Can Chip sell the Eagles as a contender if the roster that helped him win 20 games in his first two seasons is almost completely different? Can he reel in those individuals who stuck their neck out for McCoy following the news of the trade and have them recommit to to the cause? At this point, it’s tough to say. More likely than not, Kelly will add another chapter to his shock and awe show in the coming days when he unloads a king’s ransom of draft picks and players to move up to the top of the draft to assure his reunion with Marcus Mariota. Given that the draft falls well after the brunt of the NFL’s free agency period, it is likely that securing his quarterback will be the final piece of Kelly’s radical puzzle. At this point, it’s very tough to doubt that he will find a way to get it done.

When the fanbase of a team does not have titles to fall back on, they naturally gravitate towards prolific individual talents. Present company included, Eagles fans especially have a away of donning rose-colored glasses when it comes to judging the premiere players that make up the team. For all of his regular season greatness, LeSean McCoy came up especially small in the postseason (38 carries, 147 total yards, 0-3 Eagles record) when the ability to lean on the run game becomes paramount. It didn’t take an NFL scout to see that McCoy was not the same player in 2014 that he was in 2013 and given how the league values running backs in today’s day and age, Kelly clearly thought a player with over 1700 career touches at a cap hit in the $12 million stratosphere was not a smart allocation of resources. In an exit interview on 97.5 the Fanatic, now-departed offensive lineman Todd Herremans provided some candid comments regarding McCoy prior to the trade that shed a great deal of light on where Kelly places his value.

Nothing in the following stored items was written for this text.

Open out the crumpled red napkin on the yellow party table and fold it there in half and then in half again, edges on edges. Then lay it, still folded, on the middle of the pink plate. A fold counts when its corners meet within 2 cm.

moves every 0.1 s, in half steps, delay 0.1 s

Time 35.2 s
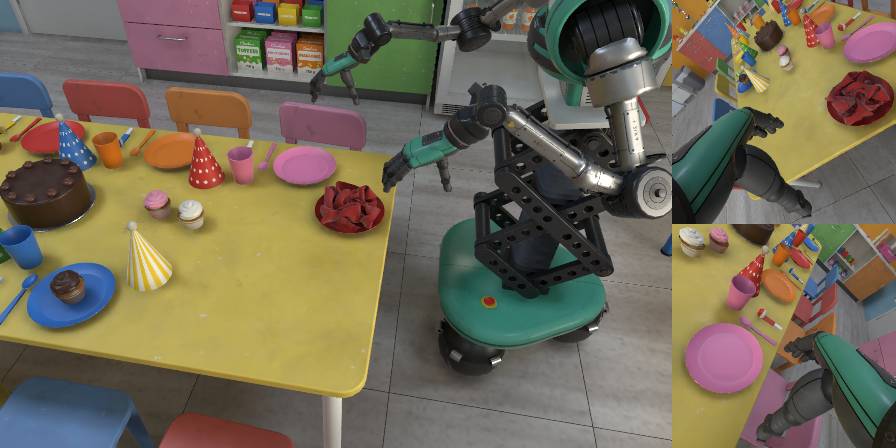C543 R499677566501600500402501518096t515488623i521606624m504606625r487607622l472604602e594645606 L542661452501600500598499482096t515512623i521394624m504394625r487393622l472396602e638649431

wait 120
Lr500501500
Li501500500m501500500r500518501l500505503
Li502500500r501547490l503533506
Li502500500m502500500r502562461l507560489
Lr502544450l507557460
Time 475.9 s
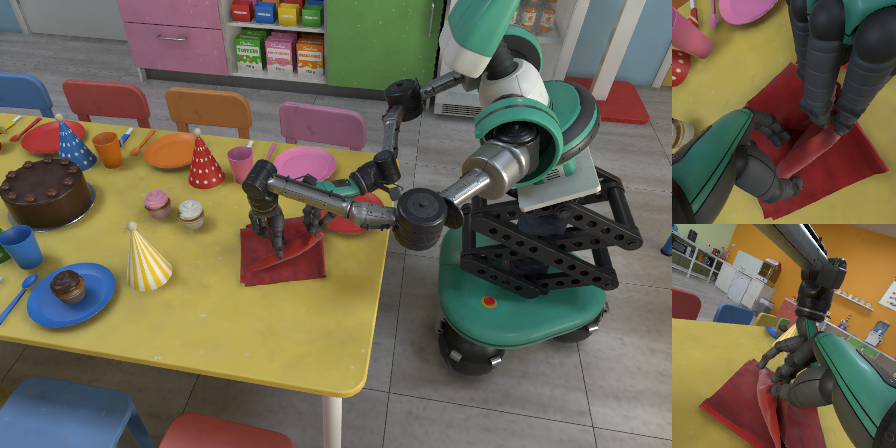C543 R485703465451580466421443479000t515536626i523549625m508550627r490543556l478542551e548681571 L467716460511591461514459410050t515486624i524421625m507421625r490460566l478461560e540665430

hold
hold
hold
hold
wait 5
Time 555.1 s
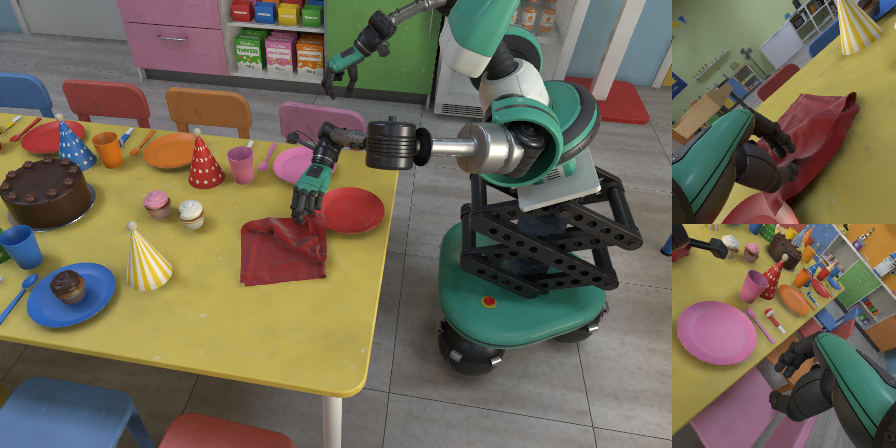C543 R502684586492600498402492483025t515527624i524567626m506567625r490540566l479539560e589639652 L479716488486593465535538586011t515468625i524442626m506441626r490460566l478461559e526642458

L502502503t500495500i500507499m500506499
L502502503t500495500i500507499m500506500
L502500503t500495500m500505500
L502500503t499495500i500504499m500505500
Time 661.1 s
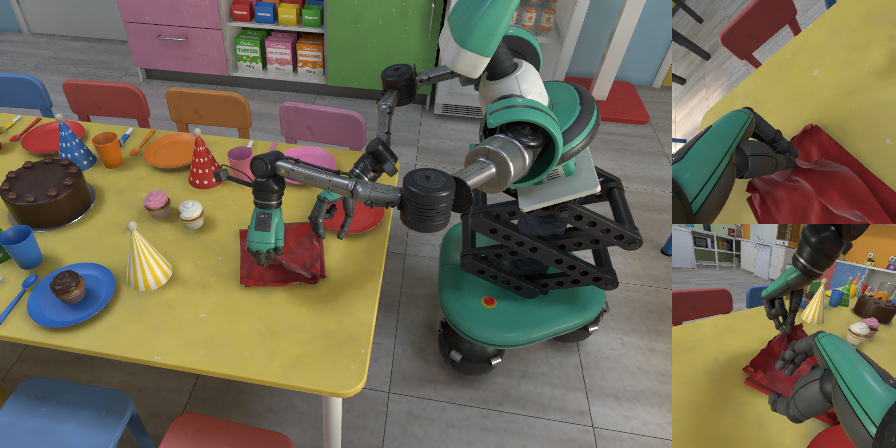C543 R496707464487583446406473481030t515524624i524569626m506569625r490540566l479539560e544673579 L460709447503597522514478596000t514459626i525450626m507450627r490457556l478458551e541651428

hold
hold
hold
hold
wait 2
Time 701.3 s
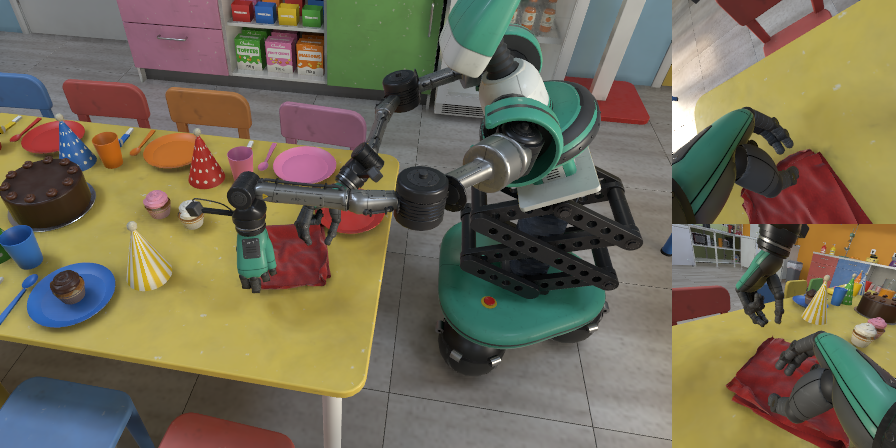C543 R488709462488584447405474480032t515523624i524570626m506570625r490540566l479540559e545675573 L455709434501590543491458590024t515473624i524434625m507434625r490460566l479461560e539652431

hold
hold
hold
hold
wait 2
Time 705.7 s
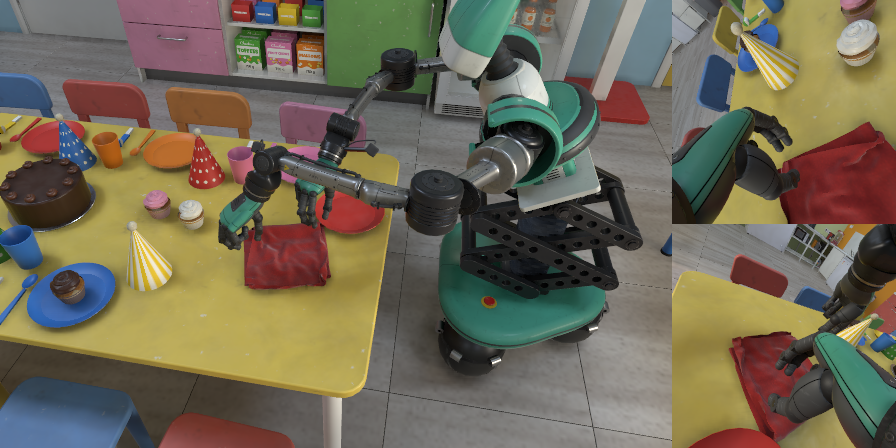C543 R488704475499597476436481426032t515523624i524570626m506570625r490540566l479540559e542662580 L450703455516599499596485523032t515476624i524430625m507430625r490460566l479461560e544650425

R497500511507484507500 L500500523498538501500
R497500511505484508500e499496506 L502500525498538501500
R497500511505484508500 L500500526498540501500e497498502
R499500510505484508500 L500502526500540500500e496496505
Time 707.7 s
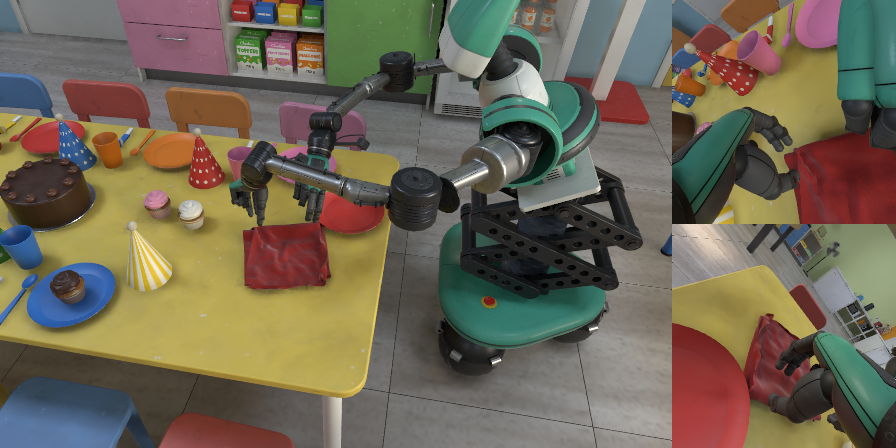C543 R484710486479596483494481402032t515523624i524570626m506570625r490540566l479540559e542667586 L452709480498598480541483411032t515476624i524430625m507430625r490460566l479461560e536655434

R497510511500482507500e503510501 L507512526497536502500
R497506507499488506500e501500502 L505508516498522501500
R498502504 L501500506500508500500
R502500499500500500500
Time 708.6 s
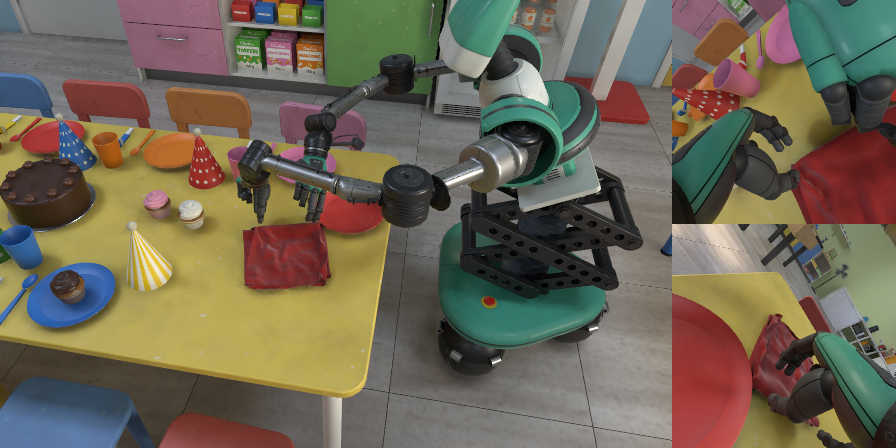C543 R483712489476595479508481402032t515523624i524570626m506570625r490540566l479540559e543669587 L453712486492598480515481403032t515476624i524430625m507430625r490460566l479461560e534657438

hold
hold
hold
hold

Chip Kelly has already identified which players on his current roster are fits for his team and those who did not make the cut. There will most likely be more ‘casualties’ in the coming days before his final roster purge is complete. It is a tactic never before seen in the NFL and certainly a rock to the core of a Philadelphia Eagles fanbase just getting over the frustration of the ‘Dream Team’ disaster.

Kelly is not a half or a three-quarters-in type of guy. Chip is ‘all-in’ on his philosophies and doesn’t care what the fans, media, or rest of the league thinks of him. Jeffrey Lurie may not have known just how big a risk he was taking when he managed to pry Kelly away from Oregon, but he’s going to have to embrace the monster he unleashed on his beloved organization. As for Eagles fans, to echo a sentiment crafted by the Inquirer’s Mike Sielski, invite the uncertainty into your life and embrace something you haven’t felt before. The Phillies deprived us of the type of management required to transform a one-time winner into a generational contender.

It’s not a guarantee that what Kelly is doing will translate to that sort of success, but decades of the safer alternative certainly wasn’t doing the trick. Don’t be afraid of something radical when status quo only brought upon relentless frustration and disappointment. This was a team that was a cut below the Seahawks and Packers teams of the world and fitted with a roster that did not allow the sort of flexibility to improve enough to reach that stratosphere. Chip Kelly has created that flexibility and knows exactly what he wants to do going forward. Though it might not end up working, at least we know that both the organization’s and fanbase’s investment in Chip Kelly will be one that the head coach sees is fulfilled, for better or worse.